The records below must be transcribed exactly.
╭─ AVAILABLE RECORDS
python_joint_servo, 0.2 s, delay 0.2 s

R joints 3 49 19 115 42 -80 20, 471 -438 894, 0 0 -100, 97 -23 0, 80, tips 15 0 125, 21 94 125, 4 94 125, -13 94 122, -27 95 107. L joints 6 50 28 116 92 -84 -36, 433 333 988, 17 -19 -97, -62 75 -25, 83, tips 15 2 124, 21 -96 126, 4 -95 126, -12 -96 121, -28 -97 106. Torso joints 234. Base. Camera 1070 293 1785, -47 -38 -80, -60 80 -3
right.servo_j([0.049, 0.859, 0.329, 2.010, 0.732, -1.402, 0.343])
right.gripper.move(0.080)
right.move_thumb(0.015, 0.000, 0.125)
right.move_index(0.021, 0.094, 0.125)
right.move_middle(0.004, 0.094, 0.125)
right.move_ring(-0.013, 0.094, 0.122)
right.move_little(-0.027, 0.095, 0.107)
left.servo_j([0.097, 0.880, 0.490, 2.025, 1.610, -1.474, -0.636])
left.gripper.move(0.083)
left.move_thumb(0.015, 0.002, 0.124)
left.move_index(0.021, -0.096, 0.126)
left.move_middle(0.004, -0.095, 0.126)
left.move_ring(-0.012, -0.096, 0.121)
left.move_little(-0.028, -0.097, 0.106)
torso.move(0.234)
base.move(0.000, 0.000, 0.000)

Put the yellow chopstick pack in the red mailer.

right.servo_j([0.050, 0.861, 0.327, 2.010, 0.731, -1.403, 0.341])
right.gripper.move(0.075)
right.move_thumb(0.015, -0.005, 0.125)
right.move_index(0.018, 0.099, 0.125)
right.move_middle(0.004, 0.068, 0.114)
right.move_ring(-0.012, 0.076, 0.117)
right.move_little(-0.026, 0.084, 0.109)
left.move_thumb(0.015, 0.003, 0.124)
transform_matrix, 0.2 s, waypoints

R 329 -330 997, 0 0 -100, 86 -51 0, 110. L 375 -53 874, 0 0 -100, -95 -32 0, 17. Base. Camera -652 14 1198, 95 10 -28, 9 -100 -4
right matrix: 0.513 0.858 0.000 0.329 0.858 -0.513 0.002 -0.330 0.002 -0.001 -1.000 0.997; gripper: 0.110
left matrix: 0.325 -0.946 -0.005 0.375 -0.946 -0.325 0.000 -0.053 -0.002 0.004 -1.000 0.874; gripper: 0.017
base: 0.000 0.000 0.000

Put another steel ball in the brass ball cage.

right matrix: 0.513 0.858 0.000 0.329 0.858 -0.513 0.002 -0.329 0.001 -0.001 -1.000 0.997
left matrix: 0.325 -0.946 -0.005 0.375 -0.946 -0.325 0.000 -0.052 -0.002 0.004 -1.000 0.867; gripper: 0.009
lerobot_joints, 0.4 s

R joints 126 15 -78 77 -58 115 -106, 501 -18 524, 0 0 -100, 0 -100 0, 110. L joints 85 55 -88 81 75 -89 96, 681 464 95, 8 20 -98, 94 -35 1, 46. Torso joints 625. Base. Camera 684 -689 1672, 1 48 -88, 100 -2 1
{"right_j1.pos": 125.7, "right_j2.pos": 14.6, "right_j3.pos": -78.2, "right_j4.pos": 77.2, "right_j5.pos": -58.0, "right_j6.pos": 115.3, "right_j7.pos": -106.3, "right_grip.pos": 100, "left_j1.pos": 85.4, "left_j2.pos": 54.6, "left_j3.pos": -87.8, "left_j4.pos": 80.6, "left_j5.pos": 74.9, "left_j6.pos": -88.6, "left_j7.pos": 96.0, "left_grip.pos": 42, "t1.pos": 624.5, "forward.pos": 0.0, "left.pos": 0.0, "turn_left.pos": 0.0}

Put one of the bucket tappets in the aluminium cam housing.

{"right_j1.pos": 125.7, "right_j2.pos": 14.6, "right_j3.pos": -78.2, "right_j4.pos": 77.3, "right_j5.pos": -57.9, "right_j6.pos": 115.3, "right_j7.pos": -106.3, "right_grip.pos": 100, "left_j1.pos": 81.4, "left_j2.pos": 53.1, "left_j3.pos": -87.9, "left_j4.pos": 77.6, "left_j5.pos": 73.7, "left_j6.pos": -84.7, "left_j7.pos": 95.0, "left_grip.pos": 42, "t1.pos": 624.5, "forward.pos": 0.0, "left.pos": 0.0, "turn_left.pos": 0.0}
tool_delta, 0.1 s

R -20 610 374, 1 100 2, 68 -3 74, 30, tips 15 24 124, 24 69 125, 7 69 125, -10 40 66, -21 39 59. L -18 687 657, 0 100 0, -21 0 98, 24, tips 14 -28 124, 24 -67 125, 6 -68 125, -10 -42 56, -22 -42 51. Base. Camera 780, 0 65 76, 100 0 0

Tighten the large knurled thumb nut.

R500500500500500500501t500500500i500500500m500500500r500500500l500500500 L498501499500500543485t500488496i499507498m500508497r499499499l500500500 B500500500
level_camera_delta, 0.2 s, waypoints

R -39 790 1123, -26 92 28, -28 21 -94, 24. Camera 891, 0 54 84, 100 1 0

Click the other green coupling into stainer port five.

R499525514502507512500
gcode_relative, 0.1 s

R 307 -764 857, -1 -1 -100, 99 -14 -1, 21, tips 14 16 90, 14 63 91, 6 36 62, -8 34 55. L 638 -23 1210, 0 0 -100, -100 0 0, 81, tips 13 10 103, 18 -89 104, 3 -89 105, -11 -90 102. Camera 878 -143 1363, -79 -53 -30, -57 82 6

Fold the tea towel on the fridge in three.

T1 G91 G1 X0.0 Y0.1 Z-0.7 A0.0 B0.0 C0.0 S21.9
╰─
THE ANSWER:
python_joint_servo, 0.2 s, delay 0.2 s

R joints 3 49 19 115 42 -80 20, 471 -438 894, 0 0 -100, 97 -23 0, 80, tips 15 0 125, 21 94 125, 4 94 125, -13 94 122, -27 95 107. L joints 6 50 28 116 92 -84 -36, 433 333 988, 17 -19 -97, -62 75 -25, 83, tips 15 2 124, 21 -96 126, 4 -95 126, -12 -96 121, -28 -97 106. Torso joints 234. Base. Camera 1070 293 1785, -47 -38 -80, -60 80 -3
right.servo_j([0.049, 0.859, 0.329, 2.010, 0.732, -1.402, 0.343])
right.gripper.move(0.080)
right.move_thumb(0.015, 0.000, 0.125)
right.move_index(0.021, 0.094, 0.125)
right.move_middle(0.004, 0.094, 0.125)
right.move_ring(-0.013, 0.094, 0.122)
right.move_little(-0.027, 0.095, 0.107)
left.servo_j([0.097, 0.880, 0.490, 2.025, 1.610, -1.474, -0.636])
left.gripper.move(0.083)
left.move_thumb(0.015, 0.002, 0.124)
left.move_index(0.021, -0.096, 0.126)
left.move_middle(0.004, -0.095, 0.126)
left.move_ring(-0.012, -0.096, 0.121)
left.move_little(-0.028, -0.097, 0.106)
torso.move(0.234)
base.move(0.000, 0.000, 0.000)

Put the yellow chopstick pack in the red mailer.

right.servo_j([0.050, 0.861, 0.327, 2.010, 0.731, -1.403, 0.341])
right.gripper.move(0.075)
right.move_thumb(0.015, -0.005, 0.125)
right.move_index(0.018, 0.099, 0.125)
right.move_middle(0.004, 0.068, 0.114)
right.move_ring(-0.012, 0.076, 0.117)
right.move_little(-0.026, 0.084, 0.109)
left.move_thumb(0.015, 0.003, 0.124)
transform_matrix, 0.2 s, waypoints

R 329 -330 997, 0 0 -100, 86 -51 0, 110. L 375 -53 874, 0 0 -100, -95 -32 0, 17. Base. Camera -652 14 1198, 95 10 -28, 9 -100 -4
right matrix: 0.513 0.858 0.000 0.329 0.858 -0.513 0.002 -0.330 0.002 -0.001 -1.000 0.997; gripper: 0.110
left matrix: 0.325 -0.946 -0.005 0.375 -0.946 -0.325 0.000 -0.053 -0.002 0.004 -1.000 0.874; gripper: 0.017
base: 0.000 0.000 0.000

Put another steel ball in the brass ball cage.

right matrix: 0.513 0.858 0.000 0.329 0.858 -0.513 0.002 -0.329 0.001 -0.001 -1.000 0.997
left matrix: 0.325 -0.946 -0.005 0.375 -0.946 -0.325 0.000 -0.052 -0.002 0.004 -1.000 0.867; gripper: 0.009
lerobot_joints, 0.4 s

R joints 126 15 -78 77 -58 115 -106, 501 -18 524, 0 0 -100, 0 -100 0, 110. L joints 85 55 -88 81 75 -89 96, 681 464 95, 8 20 -98, 94 -35 1, 46. Torso joints 625. Base. Camera 684 -689 1672, 1 48 -88, 100 -2 1
{"right_j1.pos": 125.7, "right_j2.pos": 14.6, "right_j3.pos": -78.2, "right_j4.pos": 77.2, "right_j5.pos": -58.0, "right_j6.pos": 115.3, "right_j7.pos": -106.3, "right_grip.pos": 100, "left_j1.pos": 85.4, "left_j2.pos": 54.6, "left_j3.pos": -87.8, "left_j4.pos": 80.6, "left_j5.pos": 74.9, "left_j6.pos": -88.6, "left_j7.pos": 96.0, "left_grip.pos": 42, "t1.pos": 624.5, "forward.pos": 0.0, "left.pos": 0.0, "turn_left.pos": 0.0}

Put one of the bucket tappets in the aluminium cam housing.

{"right_j1.pos": 125.7, "right_j2.pos": 14.6, "right_j3.pos": -78.2, "right_j4.pos": 77.3, "right_j5.pos": -57.9, "right_j6.pos": 115.3, "right_j7.pos": -106.3, "right_grip.pos": 100, "left_j1.pos": 81.4, "left_j2.pos": 53.1, "left_j3.pos": -87.9, "left_j4.pos": 77.6, "left_j5.pos": 73.7, "left_j6.pos": -84.7, "left_j7.pos": 95.0, "left_grip.pos": 42, "t1.pos": 624.5, "forward.pos": 0.0, "left.pos": 0.0, "turn_left.pos": 0.0}
tool_delta, 0.1 s

R -20 610 374, 1 100 2, 68 -3 74, 30, tips 15 24 124, 24 69 125, 7 69 125, -10 40 66, -21 39 59. L -18 687 657, 0 100 0, -21 0 98, 24, tips 14 -28 124, 24 -67 125, 6 -68 125, -10 -42 56, -22 -42 51. Base. Camera 780, 0 65 76, 100 0 0

Tighten the large knurled thumb nut.

R500500500500500500501t500500500i500500500m500500500r500500500l500500500 L498501499500500543485t500488496i499507498m500508497r499499499l500500500 B500500500
level_camera_delta, 0.2 s, waypoints

R -39 790 1123, -26 92 28, -28 21 -94, 24. Camera 891, 0 54 84, 100 1 0

Click the other green coupling into stainer port five.

R499525514502507512500
gcode_relative, 0.1 s

R 307 -764 857, -1 -1 -100, 99 -14 -1, 21, tips 14 16 90, 14 63 91, 6 36 62, -8 34 55. L 638 -23 1210, 0 0 -100, -100 0 0, 81, tips 13 10 103, 18 -89 104, 3 -89 105, -11 -90 102. Camera 878 -143 1363, -79 -53 -30, -57 82 6

Fold the tea towel on the fridge in three.

T1 G91 G1 X0.0 Y0.1 Z-0.7 A0.0 B0.0 C0.0 S21.9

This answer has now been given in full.